Il fatto di essere diventata indispensabile, a un uomo odioso, tirchio e, oltretutto, anticomunista, le deve dare una grande soddisfazione, di quelle che non hanno prezzo: perché oltretutto Palmira ha alle spalle una vita difficile e viene da una famiglia sfortunata e perseguitata, una di quelle famiglie rosse che la sventura se la sono cercata e certamente l’hanno trovata. Tutto era cominciato col suo bisnonno, Spartaco, un operaio agricolo di ferma fede socialista, che dopo uno sciopero fallito, nel 1922, si era preso a revolverate, sul vecchio ponte romano, con una squadraccia fascista. Uno dei fascisti si era beccato un proiettile in una spalla e era scivolato dalla spalletta del ponte fino a finire in acqua, proprio in uno dei pochi giorni in cui il fiume di acqua ne portava tanta. Vedendolo annegare, il bisnonno di Palmira, che era molto probabilmente il responsabile di quella caduta, ma che era anche un brav’uomo, si era buttato in acqua e lo aveva «tratto a salvamento». Lo aveva deposto tra le canne, si era accertato che la ferita non fosse grave, era andato a riprendersi il suo revolver ed era tornato, per accertarsi che tutto andava per il meglio, forse addirittura per salutarlo. Quel rischio corso da un camerata aveva placato gli animi degli altri fascisti, il conflitto sembrava ormai spento, così che nessuno azzardò segni di ostilità nei confronti di Spartaco. Fu il ferito che gli fece segno di accostarsi, come se gli mancasse la voce per ringraziarlo: quando Spartaco si chinò su di lui, il ferito gli sputò in faccia, e ci mise tutto l’odio e il livore che aveva dentro. Ma tanto odio e tanto livore non potevano restare senza risposta, Spartaco quasi automaticamente si alzò in piedi, e gli sparò in mezzo alla faccia, uccidendolo. Gli altri fascisti, chissà perché, non lo ammazzarono e decisero di consegnarlo alla giustizia: fu condannato all’ergastolo, morì dopo pochi anni, non era uomo da sopportare la prigione e comunque nessuno mai spiegò ai parenti cosa, in effetti, avesse finito per ucciderlo. Quel fatto di sangue la famiglia di Palmira se lo era portato dietro per decenni, come se una parte della condanna fosse toccata ai familiari: tutti l’avevano scontata in molti modi, gli uomini non trovavano lavoro, le donne più che spigolare o pulire i cessi non riuscivano a fare. Così Palmira era cresciuta in un ambiente nel quale l’odio per i signori e per i fascisti era palpabile così come lo era la compassione per i derelitti.

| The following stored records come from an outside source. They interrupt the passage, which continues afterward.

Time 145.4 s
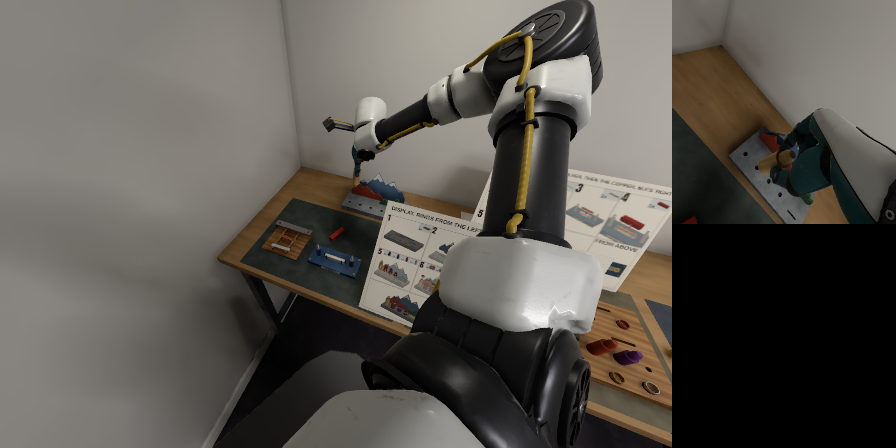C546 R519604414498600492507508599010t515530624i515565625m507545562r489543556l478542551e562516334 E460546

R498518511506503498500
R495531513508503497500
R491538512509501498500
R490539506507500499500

Palmira non aveva mai avuto dubbi su quale fosse la sua parte politica e di politica aveva provato a farne, quando ancora era poco più di un’adolescente. Purtroppo la storia della sua omosessualità era diventata di dominio pubblico e la segreteria del partito aveva reagito secondo logica e buon senso; ti siamo molto vicini, purché tu ci sia lontana; speriamo che tu voti per noi, sia chiaro che non voteremo mai per te. Palmira non aveva fatto scandali, solo che non si era fatta più vedere e aveva aggiunto un’ulteriore serie di nomi all’elenco delle persone che odiava. Non aveva un titolo di studio, non aveva un mestiere, aveva letto solo Marx e Engels senza capirne una parola; era andata a servizio dalla prima famiglia che non le aveva chiuso la porta in faccia e le era andata bene.